The SmallSat Alliance shifts focus from proliferation to coordination

Small Satellite Alliance (SmallSat Alliance), who for years was the main lobbyist for the deployment of thousands of satellite groups, announced a strategic change of course. Now the organization will not focus on the number of devices, and on the coordination and integration of space assets.

Why did the focus shift??

Previously, the main goal was to convince the US government and the Department of Defense (DoD) in the advantages of branched architectures (proliferation) – the idea was, that hundreds of cheap satellites are better than a few expensive and vulnerable "targets". Now, when the concept of "rampant space" had already become the official strategy of the Space Force, new challenges arose:

Data redundancy: There were so many companions, that ground stations and analysts do not have time to process the flow of information.

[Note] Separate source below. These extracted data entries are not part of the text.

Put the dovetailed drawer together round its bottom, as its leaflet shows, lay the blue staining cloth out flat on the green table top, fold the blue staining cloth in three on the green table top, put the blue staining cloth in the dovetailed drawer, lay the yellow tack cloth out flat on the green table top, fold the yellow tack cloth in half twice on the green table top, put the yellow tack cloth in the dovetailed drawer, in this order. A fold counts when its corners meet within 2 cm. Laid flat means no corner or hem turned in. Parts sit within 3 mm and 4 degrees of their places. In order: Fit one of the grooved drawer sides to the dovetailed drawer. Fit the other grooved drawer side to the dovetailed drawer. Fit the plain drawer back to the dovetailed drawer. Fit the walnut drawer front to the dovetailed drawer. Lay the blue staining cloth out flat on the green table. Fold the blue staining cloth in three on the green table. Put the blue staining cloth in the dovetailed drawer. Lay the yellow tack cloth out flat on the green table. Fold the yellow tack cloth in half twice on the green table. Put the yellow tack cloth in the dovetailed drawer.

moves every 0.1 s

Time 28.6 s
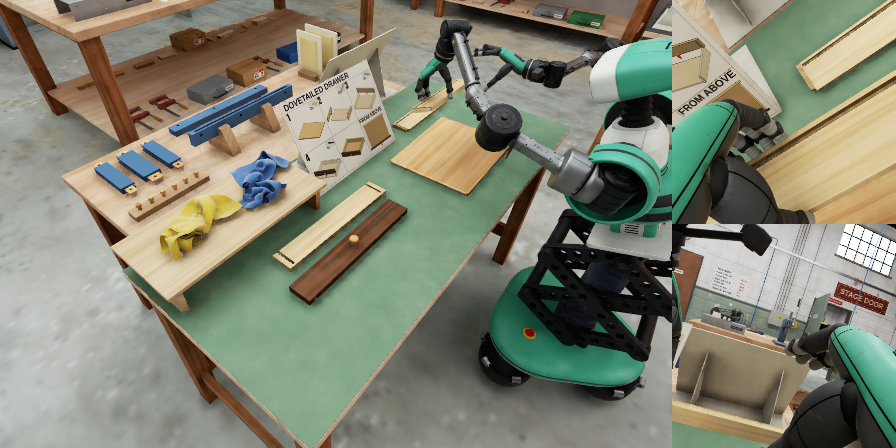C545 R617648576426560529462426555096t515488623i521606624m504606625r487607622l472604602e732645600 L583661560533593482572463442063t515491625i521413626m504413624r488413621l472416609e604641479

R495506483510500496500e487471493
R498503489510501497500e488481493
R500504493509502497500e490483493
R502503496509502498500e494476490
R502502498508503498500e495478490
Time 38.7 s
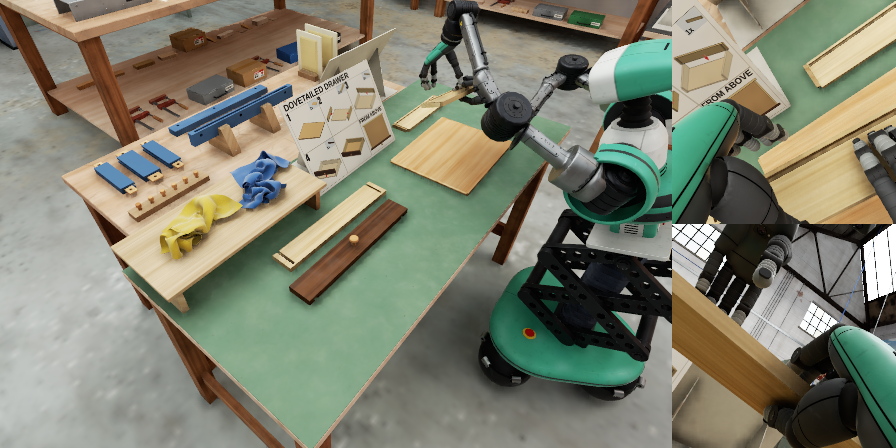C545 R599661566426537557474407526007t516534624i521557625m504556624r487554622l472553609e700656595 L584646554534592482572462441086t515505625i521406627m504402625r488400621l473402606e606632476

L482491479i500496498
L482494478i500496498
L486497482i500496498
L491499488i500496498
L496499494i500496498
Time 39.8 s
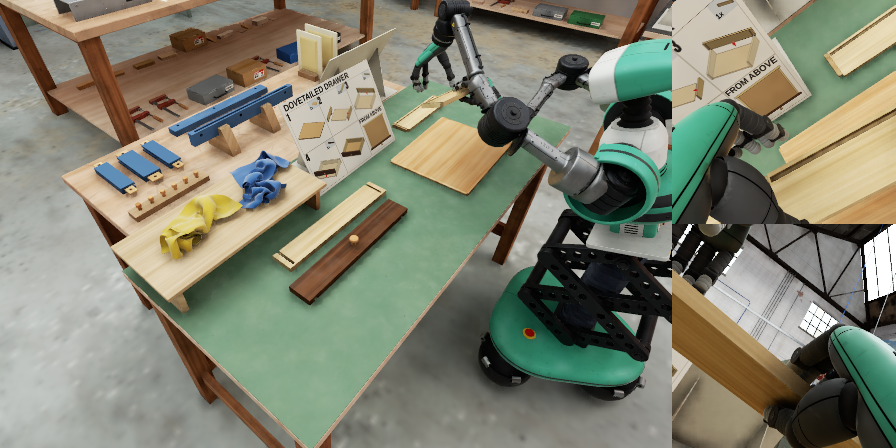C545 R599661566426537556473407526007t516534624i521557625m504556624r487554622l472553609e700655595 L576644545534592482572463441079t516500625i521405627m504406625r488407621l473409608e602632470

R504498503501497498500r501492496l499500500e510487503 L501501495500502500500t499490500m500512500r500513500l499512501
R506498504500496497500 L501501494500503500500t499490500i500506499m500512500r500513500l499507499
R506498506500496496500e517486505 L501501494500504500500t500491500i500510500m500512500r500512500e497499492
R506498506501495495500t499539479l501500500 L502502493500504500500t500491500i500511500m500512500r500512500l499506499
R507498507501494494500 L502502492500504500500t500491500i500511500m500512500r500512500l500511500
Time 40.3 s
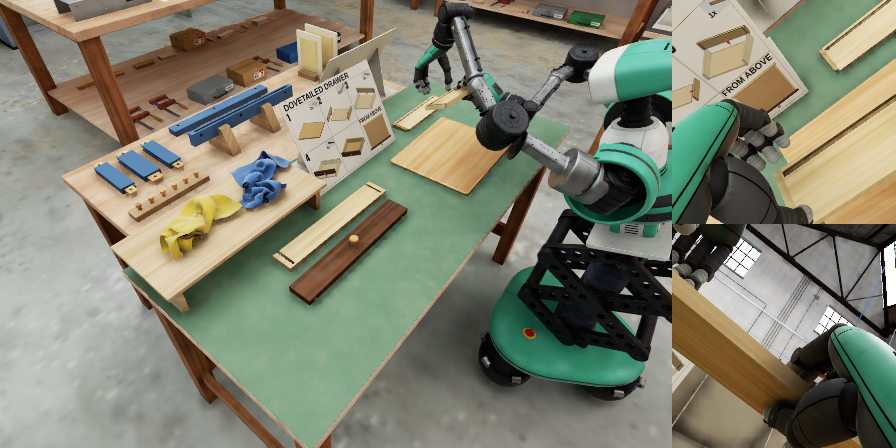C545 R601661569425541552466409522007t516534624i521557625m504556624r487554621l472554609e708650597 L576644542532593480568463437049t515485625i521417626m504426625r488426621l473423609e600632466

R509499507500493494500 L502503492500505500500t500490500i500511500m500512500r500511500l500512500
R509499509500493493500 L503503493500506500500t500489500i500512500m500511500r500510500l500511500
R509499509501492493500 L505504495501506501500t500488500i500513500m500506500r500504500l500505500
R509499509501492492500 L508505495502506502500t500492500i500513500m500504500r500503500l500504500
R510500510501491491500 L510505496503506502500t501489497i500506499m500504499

Interoperability: Devices from different manufacturers often cannot "communicate" with each other, which creates isolated islands of data.

Traffic management: The growing number of SmallSats requires tighter coordination to avoid collisions and radio interference.

New priorities of the Alliance:

Combining networks: Creation of uniform communication standards, so that data from commercial satellites can instantly flow into military networks.

Artificial intelligence (Edge AI): Promotion of data processing technologies directly on board the satellite, to transmit only useful information, and not "raw" gigabytes.

Sustainability of supply chains: Coordination among small companies to protect against component shortages and cyber threats.

This change is taking place against the background of that, as the Space Development Agency (SDA) has already successfully deployed the first levels of its "combat architecture". Now the industry is moving from the "how to run it" phase to the "how to make it all work as a single organism" phase.